Perché gli impressionisti e Van Gogh hanno così tanto successo? In che cosa si riconosce il pubblico?
«Bisogna distinguere. Gli impressionisti ci raccontano un mondo del quale abbiamo nostalgia. La bellezza del paesaggio, dei cieli, delle nuvole e del vento ci racconta un mondo che non c’è più ma che continua ad ammaliarci, perché è ancora dentro di noi. Invece, il fascino di Van Gogh deriva da un’esistenza complicata: noi ci ritroviamo nella profondità di un’anima attraversata dalla sofferenza, ciò che percorre le sue opere».
Che cosa può dare questo modo di fruire l’arte a un Paese ricco di patrimonio, ma pigro nel frequentarlo?
«Da una ventina d’anni si registra un crescente risveglio di sensibilità e passione per l’arte e la bellezza. Lo percepiamo tutti, lo vediamo per esempio dai riscontri dei visitatori nel nostro database, al call center e sui social che registrano centinaia di commenti quotidiani. Un tempo andare a una mostra o visitare un museo era molto più complicato che andare a un concerto o leggere un libro. Oggi l’arte ha smesso di essere qualcosa di polveroso, relegato nella torre d’avorio».
Su questo si prende qualche merito?
«Fin dalle prime mostre che ho curato, ancor prima che ci fosse Linea d’ombra, ho sempre cercato di accorciare la distanza fra arte e pubblico. Quando ci si riesce, nasce qualcosa di buono, perché si crea un senso di comunità che apre prospettive inedite».
Come si diventa un manager d’arte di rilevanza internazionale?

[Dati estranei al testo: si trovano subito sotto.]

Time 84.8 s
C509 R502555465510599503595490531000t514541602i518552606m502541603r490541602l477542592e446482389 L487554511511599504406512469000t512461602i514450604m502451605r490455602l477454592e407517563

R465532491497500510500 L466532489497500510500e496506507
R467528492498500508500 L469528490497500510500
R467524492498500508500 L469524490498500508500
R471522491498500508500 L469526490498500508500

«Non ne ho la più pallida idea. Ho iniziato dalle piccole cose, ma senza l’idea di diventare qualcuno. Certo, l’ambizione ce l’avevo, ma nel 1984, a 23 anni, la figura del critico come la conosciamo oggi non esisteva».

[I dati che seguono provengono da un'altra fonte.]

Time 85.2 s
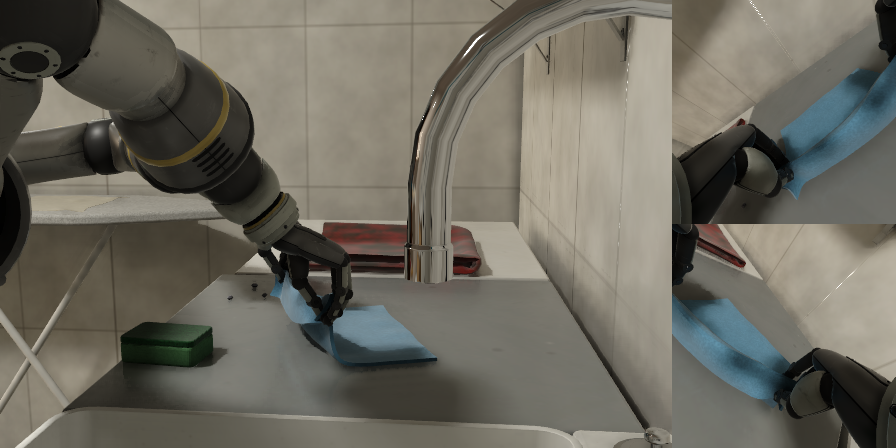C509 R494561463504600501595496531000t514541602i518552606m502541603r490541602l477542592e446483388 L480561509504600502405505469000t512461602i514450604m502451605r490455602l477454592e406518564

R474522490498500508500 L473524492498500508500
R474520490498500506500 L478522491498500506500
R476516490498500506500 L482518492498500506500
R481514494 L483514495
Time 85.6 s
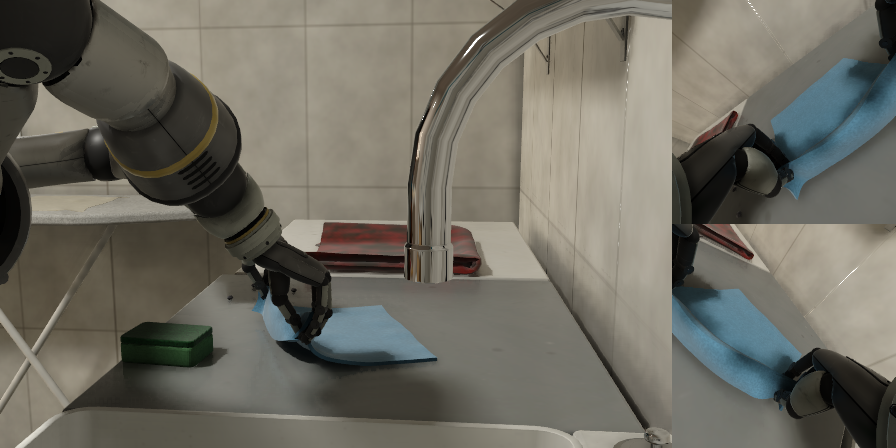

Quindi da che cosa è partito?
«Da piccole mostre sui pittori italiani del Novecento, soprattutto della sua seconda metà. La mia passione. A Palazzo Sarcinelli, a Conegliano. Ne facevo anche una al mese. Poco alla volta i grandi critici, come Giovanni Testori del Corriere della Sera e Giorgio Soavi del Giornale, mi si fecero vicini perché se si voleva vedere un certo tipo di pittura bisognava venire a Conegliano. Nel 1997 ho avuto i primi prestiti internazionali, due Ninfee di Monet. Dal 1998 ho iniziato a organizzare la stagione di mostre rimasta celebre nella Casa dei Carraresi di Treviso. Mi muovevo senza complessi, come fossi a Milano o a Roma. Così, lavorando e lavorando, si è imposto “il caso Treviso” nel mondo».
Lavorando e lavorando…
«Fino al 1996 non ho mai avuto collaboratori. Ero il segretario di me stesso, mi occupavo delle assicurazioni, trattavo con le ditte di trasporti, organizzavo la pubblicità e la comunicazione… Il marketing dell’arte non esisteva e le mostre venivano annunciate nelle riviste specializzate o con qualche affissione».
Qual è la mostra che le ha dato più soddisfazione come manager?

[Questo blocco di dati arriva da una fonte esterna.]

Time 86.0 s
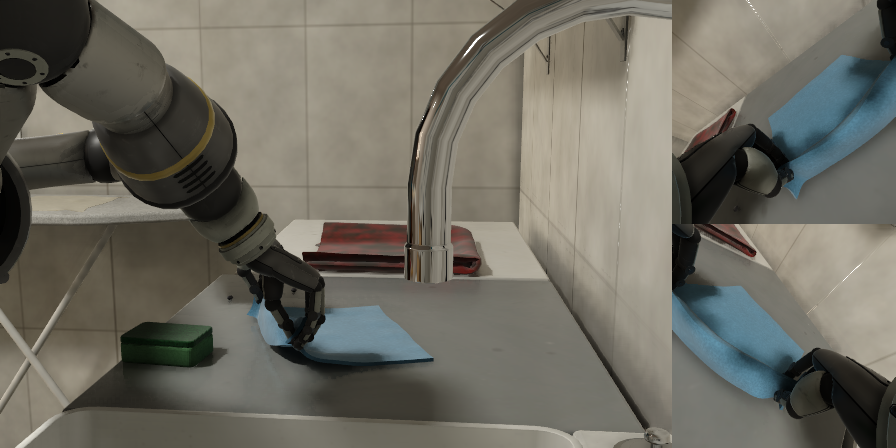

«Manager è una figura nella quale non so se mi riconosco. La mia fortuna è stata riuscire a trasformare la mia passione in lavoro. Seguo i progetti dall’inizio alla fine, con attenzione maniacale. Non basta essere esperti se non si sa trasformare in qualcosa d’altro le proprie competenze. Quasi sempre ci si affida a società terze. Linea d’ombra ha una visione completa dell’evento, accompagnato dal principio alla fine».
Tornando alle mostre che le hanno dato soddisfazione?
«Potrei citare America! Storie di pittura dal Nuovo Mondo, al museo Santa Giulia di Brescia nel 2007, che fu l’esito di un lavoro durato tre anni con venti viaggi negli Stati Uniti. Due anni prima, sempre a Brescia, avevo fatto Gauguin/ Van Gogh. L’avventura del colore nuovo. Poi La ragazza con l’orecchino di perla a Bologna. La voleva tutta Europa, ma erano state previste solo tre sedi in Giappone e tre negli Stati Uniti. Quando si aprì uno spiraglio, divennero decisivi i miei rapporti con il direttore del museo Mauritshuis dell’Aia. Un’altra esposizione che ho amato tanto è quella del 2010 sulla pittura scandinava, a Villa Manin di Passariano, per la quale ho avuto prestiti dai maggiori musei del nord Europa».
Le sue lezioni e i suoi spettacoli che seguito hanno?
«Notevole. Qualche anno fa tenevo delle lezioni per promuovere le mostre. Poco alla volta si sono trasformate in veri spettacoli teatrali, anche con la partecipazione di grandi artisti come nel caso di Antonella Ruggiero, in occasione delle mostre bresciane del 2006. O di Franco Battiato, Alice e Francesca Michielin per La ragazza con l’orecchino di perla. Ultimamente, La grande storia dell’impressionismo è diventato uno spettacolo autonomo con le musiche meravigliose del pianista Remo Anzovino: trenta date tra fine 2018 e fine 2019 con una media non lontana dai mille spettatori paganti per sera».
Tra Philippe Daverio, Federico Zeri, Achille Bonito Oliva, Vittorio Sgarbi, Tomaso Montanari a chi si sente più vicino?
«Montanari non lesina attacchi. Mi sono avvicinato all’arte leggendo Roberto Tassi, Luigi Carluccio, Testori. Ho sempre amato lo scrivere sulla pittura. Tassi era un poeta dell’arte, sensibilissimo, Testori un grande scrittore. Ho amato tanto la scrittura, e certe scelte, di Francesco Arcangeli, l’allievo principale di Roberto Longhi, sul quale ho fatto la tesi di laurea. Ho più di qualche preferenza artistica in comune con Sgarbi, che ho sempre stimato, anche se trovo sia più oratore che scrittore».
La prossima mostra?
«S’intitolerà Van Gogh. I colori della vita, la prima di due in occasione dei 25 anni di Linea d’ombra. Si terrà al Centro san Gaetano di Padova, dal 10 ottobre 2020 all’11 aprile 2021 e consisterà di oltre 120 opere, di cui oltre 80 dipinti e disegni di Van Gogh. La prossima settimana andrò in Olanda, con molti giornalisti, per presentarla in anteprima. Per questa esposizione ho pensato anche a una serie di iniziative e aperture straordinarie, legate sia all’approfondimento critico che al vivere l’arte come patrimonio dell’emozione, perché le emozioni contano quando si vuole raccontare la pittura».